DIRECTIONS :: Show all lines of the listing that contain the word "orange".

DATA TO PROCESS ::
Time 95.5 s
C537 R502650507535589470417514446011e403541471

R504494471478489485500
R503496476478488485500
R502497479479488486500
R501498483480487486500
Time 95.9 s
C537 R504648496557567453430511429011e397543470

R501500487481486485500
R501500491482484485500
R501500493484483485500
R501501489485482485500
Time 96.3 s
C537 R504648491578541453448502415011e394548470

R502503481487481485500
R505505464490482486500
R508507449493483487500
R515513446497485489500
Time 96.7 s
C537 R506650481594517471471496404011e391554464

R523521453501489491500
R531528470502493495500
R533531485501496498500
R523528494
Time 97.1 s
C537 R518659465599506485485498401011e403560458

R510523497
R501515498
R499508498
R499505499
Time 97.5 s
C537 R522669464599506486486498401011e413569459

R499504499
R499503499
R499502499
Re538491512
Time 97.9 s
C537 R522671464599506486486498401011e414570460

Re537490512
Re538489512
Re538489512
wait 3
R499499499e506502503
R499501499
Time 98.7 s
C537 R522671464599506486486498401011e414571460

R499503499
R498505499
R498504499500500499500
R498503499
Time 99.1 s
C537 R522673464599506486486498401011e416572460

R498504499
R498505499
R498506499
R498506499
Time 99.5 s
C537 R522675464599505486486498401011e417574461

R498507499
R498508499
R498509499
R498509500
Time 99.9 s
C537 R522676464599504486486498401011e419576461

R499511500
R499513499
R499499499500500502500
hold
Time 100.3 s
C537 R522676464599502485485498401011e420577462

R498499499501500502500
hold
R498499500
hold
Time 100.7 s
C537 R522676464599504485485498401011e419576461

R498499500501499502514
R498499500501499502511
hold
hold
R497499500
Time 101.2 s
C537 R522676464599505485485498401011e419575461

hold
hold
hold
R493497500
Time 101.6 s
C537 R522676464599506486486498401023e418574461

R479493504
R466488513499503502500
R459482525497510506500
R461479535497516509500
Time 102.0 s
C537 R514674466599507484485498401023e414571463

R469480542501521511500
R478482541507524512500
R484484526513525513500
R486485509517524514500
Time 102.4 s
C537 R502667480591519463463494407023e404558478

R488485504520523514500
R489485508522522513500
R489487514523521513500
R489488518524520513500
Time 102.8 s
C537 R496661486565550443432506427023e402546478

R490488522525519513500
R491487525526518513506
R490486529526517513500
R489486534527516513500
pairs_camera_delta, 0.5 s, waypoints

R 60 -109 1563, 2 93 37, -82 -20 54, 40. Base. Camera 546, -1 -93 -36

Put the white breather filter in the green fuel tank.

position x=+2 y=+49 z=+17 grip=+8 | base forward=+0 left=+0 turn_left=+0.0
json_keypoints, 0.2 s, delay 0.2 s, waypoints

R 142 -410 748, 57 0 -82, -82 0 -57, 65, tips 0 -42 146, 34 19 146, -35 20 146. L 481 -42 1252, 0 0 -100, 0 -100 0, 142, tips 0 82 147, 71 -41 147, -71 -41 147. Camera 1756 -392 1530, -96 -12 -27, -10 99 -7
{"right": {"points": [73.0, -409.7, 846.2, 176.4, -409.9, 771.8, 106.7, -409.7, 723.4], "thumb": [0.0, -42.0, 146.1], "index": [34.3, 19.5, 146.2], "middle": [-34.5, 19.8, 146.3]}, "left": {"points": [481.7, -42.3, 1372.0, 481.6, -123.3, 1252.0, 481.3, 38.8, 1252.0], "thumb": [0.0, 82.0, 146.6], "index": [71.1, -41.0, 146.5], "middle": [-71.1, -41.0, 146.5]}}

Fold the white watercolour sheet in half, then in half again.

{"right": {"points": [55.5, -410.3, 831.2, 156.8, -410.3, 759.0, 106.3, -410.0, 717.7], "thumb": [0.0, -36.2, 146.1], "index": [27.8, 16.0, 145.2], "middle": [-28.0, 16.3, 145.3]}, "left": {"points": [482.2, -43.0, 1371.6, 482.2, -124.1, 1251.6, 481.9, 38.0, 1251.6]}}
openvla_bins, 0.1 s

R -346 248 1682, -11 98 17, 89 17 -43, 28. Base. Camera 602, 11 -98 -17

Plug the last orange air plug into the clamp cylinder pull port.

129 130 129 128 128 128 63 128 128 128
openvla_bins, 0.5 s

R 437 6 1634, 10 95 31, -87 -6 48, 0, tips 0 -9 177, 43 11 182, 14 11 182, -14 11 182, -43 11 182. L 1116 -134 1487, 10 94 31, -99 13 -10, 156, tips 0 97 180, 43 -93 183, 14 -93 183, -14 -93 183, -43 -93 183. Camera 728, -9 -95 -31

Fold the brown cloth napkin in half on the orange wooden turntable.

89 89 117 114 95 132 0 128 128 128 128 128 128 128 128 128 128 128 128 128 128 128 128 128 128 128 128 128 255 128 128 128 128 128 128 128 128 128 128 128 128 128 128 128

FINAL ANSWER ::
Plug the last orange air plug into the clamp cylinder pull port.
Fold the brown cloth napkin in half on the orange wooden turntable.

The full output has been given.